Claim of Redner v. H. C. Faber & Son

119 N.E. 842 | NY | 1918

The industrial commission has awarded Georgiana Alice Redner compensation for damages sustained by the death of her husband, Charles W. Redner. The findings of the commission, which have been unanimously affirmed at the Appellate Division, show that on January 20, 1916, the deceased, Redner, *381 was employed by H.C. Faber Son Company, a corporation engaged in the business of manufacturing trunks on Meadow street, in the city of Utica. On the opposite side of Meadow street, diagonally across from the Faber plant, was another trunk factory operated by A.W. Winship Company. Both corporations had the same stockholders and were under the same management.

On the day when he was injured, Redner was directed by the superintendent of the Faber Company to go from the Faber factory to the Winship factory and letter a trunk. For this purpose he crossed Meadow street, and after completing his work, and while returning, he slipped and fell on the ice or snow in the street and thereby received the injuries which resulted in his death.

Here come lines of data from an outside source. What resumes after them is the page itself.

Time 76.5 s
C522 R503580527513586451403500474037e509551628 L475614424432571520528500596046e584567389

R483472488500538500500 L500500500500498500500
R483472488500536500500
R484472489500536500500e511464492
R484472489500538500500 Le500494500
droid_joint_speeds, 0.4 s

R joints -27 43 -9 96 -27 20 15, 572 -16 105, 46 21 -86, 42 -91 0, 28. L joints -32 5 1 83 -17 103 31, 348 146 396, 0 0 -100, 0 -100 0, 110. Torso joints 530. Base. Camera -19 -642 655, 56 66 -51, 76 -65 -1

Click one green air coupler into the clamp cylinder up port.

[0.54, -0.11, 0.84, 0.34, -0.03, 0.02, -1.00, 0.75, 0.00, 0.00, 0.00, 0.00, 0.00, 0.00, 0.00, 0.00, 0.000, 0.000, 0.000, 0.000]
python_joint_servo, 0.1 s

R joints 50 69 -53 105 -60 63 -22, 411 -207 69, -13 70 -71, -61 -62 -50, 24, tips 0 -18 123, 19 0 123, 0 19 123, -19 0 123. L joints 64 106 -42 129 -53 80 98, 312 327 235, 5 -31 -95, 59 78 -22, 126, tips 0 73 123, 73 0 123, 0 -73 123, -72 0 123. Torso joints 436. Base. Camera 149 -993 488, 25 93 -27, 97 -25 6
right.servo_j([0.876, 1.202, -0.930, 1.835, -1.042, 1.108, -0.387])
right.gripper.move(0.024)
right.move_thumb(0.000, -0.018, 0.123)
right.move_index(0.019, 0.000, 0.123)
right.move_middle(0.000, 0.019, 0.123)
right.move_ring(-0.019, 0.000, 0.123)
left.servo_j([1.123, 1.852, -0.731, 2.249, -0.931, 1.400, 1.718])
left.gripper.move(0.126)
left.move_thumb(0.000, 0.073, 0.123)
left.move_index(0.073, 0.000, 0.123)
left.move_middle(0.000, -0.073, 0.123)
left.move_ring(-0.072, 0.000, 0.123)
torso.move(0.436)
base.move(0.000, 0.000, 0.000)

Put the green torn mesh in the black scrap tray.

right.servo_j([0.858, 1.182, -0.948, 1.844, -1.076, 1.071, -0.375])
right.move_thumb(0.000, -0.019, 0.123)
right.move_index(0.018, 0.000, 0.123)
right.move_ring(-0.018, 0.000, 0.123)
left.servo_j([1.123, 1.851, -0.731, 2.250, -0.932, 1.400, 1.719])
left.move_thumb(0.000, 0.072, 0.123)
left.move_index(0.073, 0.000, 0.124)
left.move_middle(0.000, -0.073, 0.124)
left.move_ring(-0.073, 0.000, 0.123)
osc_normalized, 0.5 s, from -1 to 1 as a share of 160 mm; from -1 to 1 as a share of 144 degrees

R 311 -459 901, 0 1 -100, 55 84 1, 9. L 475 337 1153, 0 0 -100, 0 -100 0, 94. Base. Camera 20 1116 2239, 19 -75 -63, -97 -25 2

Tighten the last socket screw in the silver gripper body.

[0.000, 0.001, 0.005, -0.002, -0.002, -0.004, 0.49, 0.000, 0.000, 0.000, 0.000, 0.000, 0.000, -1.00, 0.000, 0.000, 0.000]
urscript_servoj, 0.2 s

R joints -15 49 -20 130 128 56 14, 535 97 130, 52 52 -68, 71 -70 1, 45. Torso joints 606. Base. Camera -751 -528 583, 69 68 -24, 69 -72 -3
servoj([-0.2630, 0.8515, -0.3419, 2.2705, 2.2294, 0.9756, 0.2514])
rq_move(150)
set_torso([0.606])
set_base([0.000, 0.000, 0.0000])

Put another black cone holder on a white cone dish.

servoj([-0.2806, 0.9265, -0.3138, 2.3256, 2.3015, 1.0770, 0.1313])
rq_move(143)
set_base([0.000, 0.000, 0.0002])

It is said on the part of the appellants that Redner's injuries did not arise out of his employment, and that his accident resulted from an ordinary street risk which was common to all pedestrians in the street. I think we have decided to the contrary on the question of law involved. In Matter of Grieb v.Hammerle (222 N.Y. 382) a cigarmaker after working hours, while passing the factory in which he was employed during the day, saw a light in the factory and he went upstairs where the light was. There he found his employer tying up some boxes of cigars. Grieb was accustomed to make delivery of cigars during working hours and his employer asked him to deliver the boxes to a customer who had ordered the same. Grieb consented, received the boxes and the bill therefor. He then left the factory and on his way downstairs he fell and was killed. We held that Grieb's injuries arose out of and in the course of his employment. That case goes quite as far in establishing liability as we are asked to go in this case.

In Matter of Grieb the court cited with approval the decision of the English courts in the case of Dennis v. *382 White Co. (1917 App. Cas. 479). Dennis v. White Co. was a case where the employee was injured while traveling in a public street, and in that respect more closely resembles the present case than Matter of Grieb. Both parties to the present appeal cite as authority for their arguments the English cases. Those cases are not in complete harmony as to the employer's liability on what are called street risks. Dennis v. White Co. is a late case and the court said:

"If a servant in the course of his master's business has to pass along the public street, whether it be on foot or on a bicycle, or on an omnibus or car, and he sustains an accident by reason of the risk incidental to the streets, the accident arises out of as well as in the course of his employment. * * * The use of the streets by the workman merely to get to or from his work of course stands on a different footing altogether, but as soon as it is established that the work itself involves exposure to the perils of the streets the workman can recover for any injuries so occasioned."

That is a satisfactory statement of the law. In the present case the superintendent of the Faber factory directed Redner to go from his factory to the Winship factory and for this purpose he crossed Meadow street. After completing his work, and while returning across the street, he fell on the ice or snow and received his injuries. Within the principle of the cases cited, the award of compensation to his widow was proper.

The order appealed from should be affirmed, with costs.

HISCOCK, Ch. J., COLLIN, CARDOZO, POUND, CRANE and ANDREWS, JJ., concur.